The second rule, is one intended to stop run away java processes on a custom
application from consuming all memory by forking off lots of java processes,
each using a bunch of memory.

file rules/java.cmd:

IGNORE=""
MAX_CPU="99"
MAX_MEM="30"
MAX_PROC="100"
# we dont care about the process run time, set value 0 to disable check
MAX_ETIME="0"
KILL_TRIG="3"
# we want to set a bit longer soft rechecks as sometimes the problem fixes
# itself
KILL_WAIT="20"
KILL_PARENT="1"
KILL_SIG="9"
KILL_RESTART_CMD="/etc/init.d/openfire restart"

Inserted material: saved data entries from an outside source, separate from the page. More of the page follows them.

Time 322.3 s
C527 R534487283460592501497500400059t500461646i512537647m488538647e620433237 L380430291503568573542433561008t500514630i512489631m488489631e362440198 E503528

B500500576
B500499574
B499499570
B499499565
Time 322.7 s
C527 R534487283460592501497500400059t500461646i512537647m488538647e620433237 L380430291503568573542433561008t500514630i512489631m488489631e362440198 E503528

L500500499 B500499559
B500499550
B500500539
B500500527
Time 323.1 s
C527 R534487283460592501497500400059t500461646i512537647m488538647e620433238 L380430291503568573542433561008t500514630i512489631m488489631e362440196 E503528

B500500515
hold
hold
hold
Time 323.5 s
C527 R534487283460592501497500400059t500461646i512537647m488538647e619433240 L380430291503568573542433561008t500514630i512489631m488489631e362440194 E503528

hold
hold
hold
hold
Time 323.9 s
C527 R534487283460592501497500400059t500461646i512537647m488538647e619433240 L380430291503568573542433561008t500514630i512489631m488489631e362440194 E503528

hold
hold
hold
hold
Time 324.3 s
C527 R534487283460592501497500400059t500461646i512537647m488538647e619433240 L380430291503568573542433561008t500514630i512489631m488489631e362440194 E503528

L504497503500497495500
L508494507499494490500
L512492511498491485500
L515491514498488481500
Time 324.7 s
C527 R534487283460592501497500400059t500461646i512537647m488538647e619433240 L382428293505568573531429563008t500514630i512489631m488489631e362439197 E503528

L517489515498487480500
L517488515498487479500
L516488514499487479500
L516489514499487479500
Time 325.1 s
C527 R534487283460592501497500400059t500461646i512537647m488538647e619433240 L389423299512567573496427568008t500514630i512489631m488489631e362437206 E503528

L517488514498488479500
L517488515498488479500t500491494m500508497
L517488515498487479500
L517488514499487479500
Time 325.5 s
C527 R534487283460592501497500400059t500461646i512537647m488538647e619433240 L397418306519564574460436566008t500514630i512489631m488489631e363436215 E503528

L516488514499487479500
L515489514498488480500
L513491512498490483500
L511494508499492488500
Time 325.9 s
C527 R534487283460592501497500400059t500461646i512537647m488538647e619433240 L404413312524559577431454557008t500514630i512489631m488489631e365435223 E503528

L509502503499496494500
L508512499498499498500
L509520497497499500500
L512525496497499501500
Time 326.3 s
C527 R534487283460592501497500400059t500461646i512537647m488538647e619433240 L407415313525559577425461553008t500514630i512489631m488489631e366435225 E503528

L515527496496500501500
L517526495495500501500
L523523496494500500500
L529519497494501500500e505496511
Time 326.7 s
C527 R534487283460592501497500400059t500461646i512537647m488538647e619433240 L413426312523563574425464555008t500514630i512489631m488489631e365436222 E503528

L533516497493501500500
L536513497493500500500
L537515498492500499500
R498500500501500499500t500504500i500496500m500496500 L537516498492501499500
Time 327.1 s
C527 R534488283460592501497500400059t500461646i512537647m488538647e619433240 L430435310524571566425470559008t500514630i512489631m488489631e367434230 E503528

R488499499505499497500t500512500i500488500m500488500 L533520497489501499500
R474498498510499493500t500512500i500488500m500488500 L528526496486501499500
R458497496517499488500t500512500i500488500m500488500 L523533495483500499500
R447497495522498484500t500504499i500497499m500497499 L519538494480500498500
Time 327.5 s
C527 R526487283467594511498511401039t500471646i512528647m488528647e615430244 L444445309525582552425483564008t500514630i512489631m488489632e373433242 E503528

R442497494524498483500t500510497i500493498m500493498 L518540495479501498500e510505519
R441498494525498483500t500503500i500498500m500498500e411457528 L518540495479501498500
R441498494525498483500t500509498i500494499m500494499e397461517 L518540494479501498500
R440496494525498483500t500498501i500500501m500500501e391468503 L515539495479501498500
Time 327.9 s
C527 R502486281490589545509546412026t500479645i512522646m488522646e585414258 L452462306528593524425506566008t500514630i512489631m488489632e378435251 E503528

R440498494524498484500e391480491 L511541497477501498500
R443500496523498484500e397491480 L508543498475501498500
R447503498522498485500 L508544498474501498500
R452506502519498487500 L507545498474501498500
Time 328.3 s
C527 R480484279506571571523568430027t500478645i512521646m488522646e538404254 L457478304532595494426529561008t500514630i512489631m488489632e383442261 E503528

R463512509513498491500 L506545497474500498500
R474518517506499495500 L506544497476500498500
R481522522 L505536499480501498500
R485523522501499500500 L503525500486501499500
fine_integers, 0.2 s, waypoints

The third and final example is for a sendmail server where web scripts that
call the sendmail executable directly can sometimes cause hundres of processes
to spawn.

file rules/sendmail.cmd
IGNORE=""
MAX_CPU="0"
MAX_MEM="0"
# we only care about process counts, so we zero the other MAX_ settings
MAX_PROC="100"
MAX_ETIME="0"
KILL_TRIG="3"
KILL_WAIT="10"
KILL_PARENT="1"
KILL_SIG="9"
KILL_RESTART_CMD="/etc/init.d/sendmail restart"

.: 5 [ IGNORE OPTIONS ]
There is a number of ignore options available for PRM, they fall into the static
ignore files and then the dynamic IGNORE variable that can be included into rule
files.

The static ignore files and there usage are as follows:

ignore_pslist
This is a top level ignore file applied when the /bin/ps command is run, this is
not recommended to be used unless you absolutely must. Ignore strings in this
file should be very specific and caution taken as short strings may get broadly
applied across the process list. 

ignore_cmd
This ignore file applys directly to the command value of processes and avoids
broadly applied ignore values that are an issue with the _pslist ignore file.
When a process is found to match an entry in this file, it will stop processing
and PRM will move on.

ignore_users 
This ignore file applys directly to the username value of processes and avoids
broadly applied ignore values that are an issue with the _pslist ignore file.
When a process is found to match an entry in this file, it will stop processing
and PRM will move on.

The hands down best way to create ignore conditions is with the IGNORE variable
inside of rule files, this variable allows for exact definition of what should
be ignored. The IGNORE variable is applied against the user and cmd values of
the process, whichever matches first, in the order of user>command. 

IGNORE=""
This is an important option and is the recommended method for ignoring when
using the rules system. The accepted values are basic and extended regexp, which
use pipes (|) as a spacer. For example, IGNORE="^httpd$|^sendmail$", when placed
in a rule called nobody.user, would ignore any processes under user nobody that
have the command name of exactly "httpd" or "sendmail". It is important that you
try to use the ^NAME$ convention as this limits the scope of the ignore option
and can prevent some rather weird and unexpected behavior.

.: 6 [ CRON ]
The default execution of PRM is handled through /etc/cron.d/prm and set to run
at 5 minute intervals, you may increase this at your own discretion. You are
warned though, that if your system has hundreds of processes with many process
events on a run of PRM, it can take a couple of minutes to complete.

As a measure of protection from PRM stepping on its own toes, there is a lock
file feature that times out after 10 minutes, you can change the lock timeout
in internals.conf using the LOCK_TIMEOUT variable.